Use Apache Flink® with Aiven for Apache Kafka®
======================================================

`Apache Flink® <https://flink.apache.org/>`_ is an open source platform for processing distributed streaming and batch data.
Where Apache Kafka® excels at receiving and sending event streams, Flink consumes, transforms, aggregates, and enriches your data. 

.. Note::

   If you want to experience the power of streaming SQL transformations with Flink, Aiven provides a managed :doc:`/docs/products/flink` with built-in data flow integration with Aiven for Apache Kafka®.

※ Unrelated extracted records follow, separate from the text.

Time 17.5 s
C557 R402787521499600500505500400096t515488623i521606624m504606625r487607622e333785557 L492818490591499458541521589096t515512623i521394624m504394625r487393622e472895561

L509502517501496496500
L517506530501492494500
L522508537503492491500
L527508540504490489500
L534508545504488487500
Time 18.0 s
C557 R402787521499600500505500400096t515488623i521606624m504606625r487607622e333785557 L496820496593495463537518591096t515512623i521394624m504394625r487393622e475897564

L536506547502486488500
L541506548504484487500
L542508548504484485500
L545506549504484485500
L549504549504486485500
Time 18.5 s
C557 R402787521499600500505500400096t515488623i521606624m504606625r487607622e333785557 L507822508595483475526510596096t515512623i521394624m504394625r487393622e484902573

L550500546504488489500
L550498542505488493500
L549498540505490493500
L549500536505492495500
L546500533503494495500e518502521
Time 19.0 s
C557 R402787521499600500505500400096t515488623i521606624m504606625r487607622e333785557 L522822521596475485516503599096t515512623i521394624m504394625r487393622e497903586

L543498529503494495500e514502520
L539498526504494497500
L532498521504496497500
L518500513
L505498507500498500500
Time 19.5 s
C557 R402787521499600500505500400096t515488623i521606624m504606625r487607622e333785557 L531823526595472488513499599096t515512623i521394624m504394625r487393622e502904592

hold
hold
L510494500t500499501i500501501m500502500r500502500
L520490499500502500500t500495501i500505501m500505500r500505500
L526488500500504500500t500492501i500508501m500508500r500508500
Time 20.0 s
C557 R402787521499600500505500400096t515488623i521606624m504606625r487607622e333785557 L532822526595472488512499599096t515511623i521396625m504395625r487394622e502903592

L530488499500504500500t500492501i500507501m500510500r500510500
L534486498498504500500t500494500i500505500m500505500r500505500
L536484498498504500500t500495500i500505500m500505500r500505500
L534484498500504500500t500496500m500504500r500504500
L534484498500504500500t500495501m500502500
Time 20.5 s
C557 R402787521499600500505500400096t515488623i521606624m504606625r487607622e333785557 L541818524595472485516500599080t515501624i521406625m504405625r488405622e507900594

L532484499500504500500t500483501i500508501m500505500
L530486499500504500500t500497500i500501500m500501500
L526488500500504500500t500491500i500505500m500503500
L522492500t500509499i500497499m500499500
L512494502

The example in this article shows you how to create a simple Java Flink job that reads data from a Kafka topic, processes it, and then pushes it to a different Kafka topic. It uses the Java API on a `local installation of Apache Flink 1.15.1 <https://nightlies.apache.org/flink/flink-docs-release-1.15/docs/try-flink/local_installation/>`_, but it can be applied to use Aiven for Apache Kafka with any self-hosted cluster.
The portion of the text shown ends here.